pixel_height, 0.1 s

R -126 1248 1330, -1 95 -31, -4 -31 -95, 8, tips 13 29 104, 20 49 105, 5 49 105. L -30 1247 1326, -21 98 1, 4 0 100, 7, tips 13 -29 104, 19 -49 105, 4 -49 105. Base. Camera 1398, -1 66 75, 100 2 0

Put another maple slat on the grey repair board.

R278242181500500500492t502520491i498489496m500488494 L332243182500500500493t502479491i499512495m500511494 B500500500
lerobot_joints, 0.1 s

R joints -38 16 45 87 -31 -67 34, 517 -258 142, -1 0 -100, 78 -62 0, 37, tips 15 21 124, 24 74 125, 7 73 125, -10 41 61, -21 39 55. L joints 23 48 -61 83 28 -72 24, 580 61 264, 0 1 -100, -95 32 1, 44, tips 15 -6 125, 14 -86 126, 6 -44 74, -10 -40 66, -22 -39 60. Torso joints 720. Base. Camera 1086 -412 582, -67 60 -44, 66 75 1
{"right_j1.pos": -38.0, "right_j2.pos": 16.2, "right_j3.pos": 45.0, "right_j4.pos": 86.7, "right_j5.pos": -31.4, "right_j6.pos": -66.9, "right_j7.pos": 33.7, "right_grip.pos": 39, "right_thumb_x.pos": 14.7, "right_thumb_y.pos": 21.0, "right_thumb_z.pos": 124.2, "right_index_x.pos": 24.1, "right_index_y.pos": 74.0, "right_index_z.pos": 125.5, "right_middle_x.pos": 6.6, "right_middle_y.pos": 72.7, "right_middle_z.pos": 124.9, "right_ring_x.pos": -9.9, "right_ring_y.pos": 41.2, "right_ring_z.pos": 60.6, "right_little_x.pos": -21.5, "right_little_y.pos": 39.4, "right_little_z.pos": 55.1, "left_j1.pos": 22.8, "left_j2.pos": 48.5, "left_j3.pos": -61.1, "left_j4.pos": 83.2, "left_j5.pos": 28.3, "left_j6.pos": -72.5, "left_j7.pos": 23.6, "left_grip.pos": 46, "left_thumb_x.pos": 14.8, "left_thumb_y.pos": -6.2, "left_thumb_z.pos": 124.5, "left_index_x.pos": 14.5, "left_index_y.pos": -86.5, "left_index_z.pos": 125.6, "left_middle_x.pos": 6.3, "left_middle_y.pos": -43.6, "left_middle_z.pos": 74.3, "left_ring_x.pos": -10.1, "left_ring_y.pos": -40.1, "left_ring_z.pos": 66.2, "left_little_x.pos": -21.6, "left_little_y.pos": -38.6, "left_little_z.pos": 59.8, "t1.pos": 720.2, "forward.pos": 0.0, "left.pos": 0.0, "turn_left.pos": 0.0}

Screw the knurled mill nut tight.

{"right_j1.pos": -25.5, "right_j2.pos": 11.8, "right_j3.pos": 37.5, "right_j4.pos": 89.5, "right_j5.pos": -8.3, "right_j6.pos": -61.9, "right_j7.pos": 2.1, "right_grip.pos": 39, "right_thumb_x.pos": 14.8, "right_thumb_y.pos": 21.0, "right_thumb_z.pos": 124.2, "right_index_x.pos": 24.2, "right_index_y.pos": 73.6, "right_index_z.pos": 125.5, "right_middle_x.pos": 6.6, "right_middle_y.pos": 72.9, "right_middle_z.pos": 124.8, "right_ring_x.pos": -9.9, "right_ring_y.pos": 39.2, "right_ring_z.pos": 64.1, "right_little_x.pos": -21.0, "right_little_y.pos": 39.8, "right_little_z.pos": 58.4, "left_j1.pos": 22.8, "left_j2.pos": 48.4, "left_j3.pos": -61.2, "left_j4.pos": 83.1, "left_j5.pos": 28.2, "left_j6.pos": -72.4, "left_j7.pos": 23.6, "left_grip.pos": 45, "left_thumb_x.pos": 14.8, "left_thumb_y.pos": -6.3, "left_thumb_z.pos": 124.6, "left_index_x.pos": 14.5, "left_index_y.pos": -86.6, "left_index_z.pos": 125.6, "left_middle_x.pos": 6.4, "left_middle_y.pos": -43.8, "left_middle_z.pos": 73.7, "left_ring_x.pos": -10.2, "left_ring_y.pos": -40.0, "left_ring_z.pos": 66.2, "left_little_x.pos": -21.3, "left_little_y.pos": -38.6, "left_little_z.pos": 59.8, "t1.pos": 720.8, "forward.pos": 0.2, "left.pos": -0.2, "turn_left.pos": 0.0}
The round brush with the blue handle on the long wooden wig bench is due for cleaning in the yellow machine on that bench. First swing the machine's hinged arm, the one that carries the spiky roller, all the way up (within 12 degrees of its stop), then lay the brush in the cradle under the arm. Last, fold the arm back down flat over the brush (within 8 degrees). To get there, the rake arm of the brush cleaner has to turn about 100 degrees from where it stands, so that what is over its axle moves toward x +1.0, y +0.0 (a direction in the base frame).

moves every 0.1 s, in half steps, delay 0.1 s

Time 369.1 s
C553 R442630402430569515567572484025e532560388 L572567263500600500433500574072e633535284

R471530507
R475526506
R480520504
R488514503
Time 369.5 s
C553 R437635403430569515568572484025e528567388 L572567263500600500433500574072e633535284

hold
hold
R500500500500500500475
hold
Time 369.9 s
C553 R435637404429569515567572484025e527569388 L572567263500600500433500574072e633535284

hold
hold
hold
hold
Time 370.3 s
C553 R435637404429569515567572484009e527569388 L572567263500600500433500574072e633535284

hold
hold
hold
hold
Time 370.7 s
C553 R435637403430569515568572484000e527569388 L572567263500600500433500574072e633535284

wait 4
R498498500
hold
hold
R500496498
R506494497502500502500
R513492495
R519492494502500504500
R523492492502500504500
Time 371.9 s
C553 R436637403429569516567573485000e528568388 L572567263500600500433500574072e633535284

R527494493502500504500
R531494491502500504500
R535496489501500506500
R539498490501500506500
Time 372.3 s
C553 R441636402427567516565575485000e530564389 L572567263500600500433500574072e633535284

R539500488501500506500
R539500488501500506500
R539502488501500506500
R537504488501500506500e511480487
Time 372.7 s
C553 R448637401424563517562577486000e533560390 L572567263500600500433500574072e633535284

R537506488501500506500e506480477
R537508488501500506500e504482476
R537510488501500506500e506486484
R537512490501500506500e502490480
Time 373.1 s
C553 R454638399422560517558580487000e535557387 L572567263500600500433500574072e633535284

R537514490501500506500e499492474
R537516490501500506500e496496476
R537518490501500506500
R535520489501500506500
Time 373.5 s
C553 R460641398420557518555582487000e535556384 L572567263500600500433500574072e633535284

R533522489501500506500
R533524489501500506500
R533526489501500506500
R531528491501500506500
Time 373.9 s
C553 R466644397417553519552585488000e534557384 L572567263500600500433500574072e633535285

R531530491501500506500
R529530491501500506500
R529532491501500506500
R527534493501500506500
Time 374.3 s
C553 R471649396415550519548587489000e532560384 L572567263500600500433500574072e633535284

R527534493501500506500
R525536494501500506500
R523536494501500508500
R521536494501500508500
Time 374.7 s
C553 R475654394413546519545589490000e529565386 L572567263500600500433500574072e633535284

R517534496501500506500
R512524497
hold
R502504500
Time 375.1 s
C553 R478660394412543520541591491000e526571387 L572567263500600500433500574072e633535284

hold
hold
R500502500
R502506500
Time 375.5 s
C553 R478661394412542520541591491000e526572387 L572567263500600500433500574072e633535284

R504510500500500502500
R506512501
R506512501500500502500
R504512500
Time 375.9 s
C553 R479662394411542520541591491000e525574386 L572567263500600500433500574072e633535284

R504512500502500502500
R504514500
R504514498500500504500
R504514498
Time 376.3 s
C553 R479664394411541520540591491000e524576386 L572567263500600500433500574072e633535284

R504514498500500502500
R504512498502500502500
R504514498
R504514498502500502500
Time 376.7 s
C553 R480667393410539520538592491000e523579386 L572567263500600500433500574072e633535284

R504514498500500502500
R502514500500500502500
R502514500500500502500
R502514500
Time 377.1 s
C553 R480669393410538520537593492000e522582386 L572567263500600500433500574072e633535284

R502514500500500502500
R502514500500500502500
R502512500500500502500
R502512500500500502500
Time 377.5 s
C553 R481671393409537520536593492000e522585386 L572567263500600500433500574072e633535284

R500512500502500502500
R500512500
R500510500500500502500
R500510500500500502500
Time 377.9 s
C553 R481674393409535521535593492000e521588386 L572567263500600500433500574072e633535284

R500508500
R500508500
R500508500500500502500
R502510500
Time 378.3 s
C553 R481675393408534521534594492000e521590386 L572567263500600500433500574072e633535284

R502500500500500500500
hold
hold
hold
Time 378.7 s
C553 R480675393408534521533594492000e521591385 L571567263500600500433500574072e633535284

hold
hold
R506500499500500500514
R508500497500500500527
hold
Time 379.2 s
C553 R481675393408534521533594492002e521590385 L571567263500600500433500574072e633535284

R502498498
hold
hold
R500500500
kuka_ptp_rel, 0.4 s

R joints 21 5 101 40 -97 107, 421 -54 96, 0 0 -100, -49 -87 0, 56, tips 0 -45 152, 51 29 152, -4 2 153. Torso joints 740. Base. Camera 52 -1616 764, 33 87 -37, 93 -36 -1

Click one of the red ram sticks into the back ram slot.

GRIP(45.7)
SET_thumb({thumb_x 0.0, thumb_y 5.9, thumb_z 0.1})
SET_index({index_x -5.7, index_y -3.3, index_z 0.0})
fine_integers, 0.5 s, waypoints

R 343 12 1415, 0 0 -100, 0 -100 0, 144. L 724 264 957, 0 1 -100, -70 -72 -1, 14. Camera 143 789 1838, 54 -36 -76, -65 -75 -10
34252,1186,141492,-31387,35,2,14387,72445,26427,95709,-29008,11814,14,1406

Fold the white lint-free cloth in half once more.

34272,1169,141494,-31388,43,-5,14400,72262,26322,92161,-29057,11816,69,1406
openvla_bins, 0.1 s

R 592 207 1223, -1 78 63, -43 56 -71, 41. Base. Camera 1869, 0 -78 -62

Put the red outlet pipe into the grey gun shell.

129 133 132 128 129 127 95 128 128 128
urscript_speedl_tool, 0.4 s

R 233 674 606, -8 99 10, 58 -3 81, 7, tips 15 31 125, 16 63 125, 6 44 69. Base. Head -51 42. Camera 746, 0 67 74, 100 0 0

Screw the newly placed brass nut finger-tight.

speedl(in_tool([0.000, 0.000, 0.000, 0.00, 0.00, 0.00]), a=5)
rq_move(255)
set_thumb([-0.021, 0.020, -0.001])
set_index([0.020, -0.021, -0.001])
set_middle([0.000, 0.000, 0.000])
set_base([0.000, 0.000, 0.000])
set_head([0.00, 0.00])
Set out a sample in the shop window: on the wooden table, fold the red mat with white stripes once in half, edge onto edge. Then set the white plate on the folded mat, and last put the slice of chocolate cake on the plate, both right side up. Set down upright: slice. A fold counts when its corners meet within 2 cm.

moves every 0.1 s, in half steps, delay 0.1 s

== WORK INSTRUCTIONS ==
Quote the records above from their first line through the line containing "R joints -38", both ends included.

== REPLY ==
pixel_height, 0.1 s

R -126 1248 1330, -1 95 -31, -4 -31 -95, 8, tips 13 29 104, 20 49 105, 5 49 105. L -30 1247 1326, -21 98 1, 4 0 100, 7, tips 13 -29 104, 19 -49 105, 4 -49 105. Base. Camera 1398, -1 66 75, 100 2 0

Put another maple slat on the grey repair board.

R278242181500500500492t502520491i498489496m500488494 L332243182500500500493t502479491i499512495m500511494 B500500500
lerobot_joints, 0.1 s

R joints -38 16 45 87 -31 -67 34, 517 -258 142, -1 0 -100, 78 -62 0, 37, tips 15 21 124, 24 74 125, 7 73 125, -10 41 61, -21 39 55. L joints 23 48 -61 83 28 -72 24, 580 61 264, 0 1 -100, -95 32 1, 44, tips 15 -6 125, 14 -86 126, 6 -44 74, -10 -40 66, -22 -39 60. Torso joints 720. Base. Camera 1086 -412 582, -67 60 -44, 66 75 1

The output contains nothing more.